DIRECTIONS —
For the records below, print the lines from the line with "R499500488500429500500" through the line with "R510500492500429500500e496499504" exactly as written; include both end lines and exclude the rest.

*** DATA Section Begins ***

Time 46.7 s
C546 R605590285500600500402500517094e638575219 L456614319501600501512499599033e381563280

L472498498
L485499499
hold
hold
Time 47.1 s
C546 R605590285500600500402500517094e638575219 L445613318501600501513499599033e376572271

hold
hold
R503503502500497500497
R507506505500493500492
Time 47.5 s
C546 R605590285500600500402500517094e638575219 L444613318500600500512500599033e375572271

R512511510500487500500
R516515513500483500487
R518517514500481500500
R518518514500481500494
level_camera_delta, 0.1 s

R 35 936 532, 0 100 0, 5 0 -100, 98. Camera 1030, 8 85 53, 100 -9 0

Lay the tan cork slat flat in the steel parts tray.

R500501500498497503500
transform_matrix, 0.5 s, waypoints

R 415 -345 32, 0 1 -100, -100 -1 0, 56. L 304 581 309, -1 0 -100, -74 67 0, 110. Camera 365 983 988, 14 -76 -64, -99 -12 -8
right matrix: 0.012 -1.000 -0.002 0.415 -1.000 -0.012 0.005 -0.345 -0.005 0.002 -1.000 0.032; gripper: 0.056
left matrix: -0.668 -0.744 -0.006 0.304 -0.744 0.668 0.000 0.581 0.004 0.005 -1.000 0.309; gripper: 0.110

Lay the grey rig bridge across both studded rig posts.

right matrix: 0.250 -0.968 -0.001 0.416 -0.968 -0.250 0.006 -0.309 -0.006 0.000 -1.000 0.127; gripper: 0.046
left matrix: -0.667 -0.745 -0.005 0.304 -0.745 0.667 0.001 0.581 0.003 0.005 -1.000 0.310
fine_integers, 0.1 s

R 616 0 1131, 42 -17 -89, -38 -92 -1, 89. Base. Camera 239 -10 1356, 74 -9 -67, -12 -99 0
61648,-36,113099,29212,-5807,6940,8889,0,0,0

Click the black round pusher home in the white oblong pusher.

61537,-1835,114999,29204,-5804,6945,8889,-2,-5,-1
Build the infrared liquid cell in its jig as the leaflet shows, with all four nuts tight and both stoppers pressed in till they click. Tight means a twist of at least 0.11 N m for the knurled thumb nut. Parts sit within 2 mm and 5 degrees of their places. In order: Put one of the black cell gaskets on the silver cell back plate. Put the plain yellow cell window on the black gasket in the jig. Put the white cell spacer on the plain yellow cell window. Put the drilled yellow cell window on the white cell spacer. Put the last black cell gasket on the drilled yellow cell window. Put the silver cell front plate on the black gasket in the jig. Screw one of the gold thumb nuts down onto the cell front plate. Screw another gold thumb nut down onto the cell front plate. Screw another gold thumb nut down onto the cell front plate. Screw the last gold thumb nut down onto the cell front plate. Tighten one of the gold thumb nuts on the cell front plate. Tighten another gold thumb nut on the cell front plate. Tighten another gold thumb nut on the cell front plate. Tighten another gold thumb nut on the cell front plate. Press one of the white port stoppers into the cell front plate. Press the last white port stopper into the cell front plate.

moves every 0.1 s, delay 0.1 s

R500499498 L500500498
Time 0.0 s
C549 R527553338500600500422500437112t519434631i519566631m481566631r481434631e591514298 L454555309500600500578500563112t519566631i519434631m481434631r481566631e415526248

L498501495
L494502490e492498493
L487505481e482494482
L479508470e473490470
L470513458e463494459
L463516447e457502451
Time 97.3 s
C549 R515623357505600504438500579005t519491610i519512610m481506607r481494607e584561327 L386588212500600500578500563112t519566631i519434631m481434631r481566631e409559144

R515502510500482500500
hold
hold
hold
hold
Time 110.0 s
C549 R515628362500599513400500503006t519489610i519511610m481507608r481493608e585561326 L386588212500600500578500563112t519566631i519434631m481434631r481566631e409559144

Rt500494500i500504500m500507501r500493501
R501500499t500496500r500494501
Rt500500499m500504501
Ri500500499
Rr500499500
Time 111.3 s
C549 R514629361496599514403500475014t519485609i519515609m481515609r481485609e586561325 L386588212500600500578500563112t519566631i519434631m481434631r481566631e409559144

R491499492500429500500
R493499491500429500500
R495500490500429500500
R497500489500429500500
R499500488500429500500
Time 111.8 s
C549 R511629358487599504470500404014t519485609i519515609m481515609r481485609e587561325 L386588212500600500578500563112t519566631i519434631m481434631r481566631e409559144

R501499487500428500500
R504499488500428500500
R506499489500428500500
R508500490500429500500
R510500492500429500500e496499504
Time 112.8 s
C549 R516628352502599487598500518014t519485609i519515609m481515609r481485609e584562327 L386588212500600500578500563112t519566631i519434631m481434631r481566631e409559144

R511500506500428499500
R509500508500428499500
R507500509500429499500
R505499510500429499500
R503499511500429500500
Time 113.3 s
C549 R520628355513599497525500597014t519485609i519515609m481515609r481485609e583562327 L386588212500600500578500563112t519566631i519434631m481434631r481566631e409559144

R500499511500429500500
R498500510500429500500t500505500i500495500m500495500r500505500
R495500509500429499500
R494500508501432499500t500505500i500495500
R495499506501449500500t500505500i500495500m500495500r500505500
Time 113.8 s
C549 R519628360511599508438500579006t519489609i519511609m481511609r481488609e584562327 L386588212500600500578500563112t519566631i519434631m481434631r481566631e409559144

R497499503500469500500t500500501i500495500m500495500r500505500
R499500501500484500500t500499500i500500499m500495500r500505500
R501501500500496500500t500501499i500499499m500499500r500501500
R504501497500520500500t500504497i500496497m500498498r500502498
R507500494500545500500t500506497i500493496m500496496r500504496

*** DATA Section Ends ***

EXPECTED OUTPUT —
R499500488500429500500
Time 111.8 s
C549 R511629358487599504470500404014t519485609i519515609m481515609r481485609e587561325 L386588212500600500578500563112t519566631i519434631m481434631r481566631e409559144

R501499487500428500500
R504499488500428500500
R506499489500428500500
R508500490500429500500
R510500492500429500500e496499504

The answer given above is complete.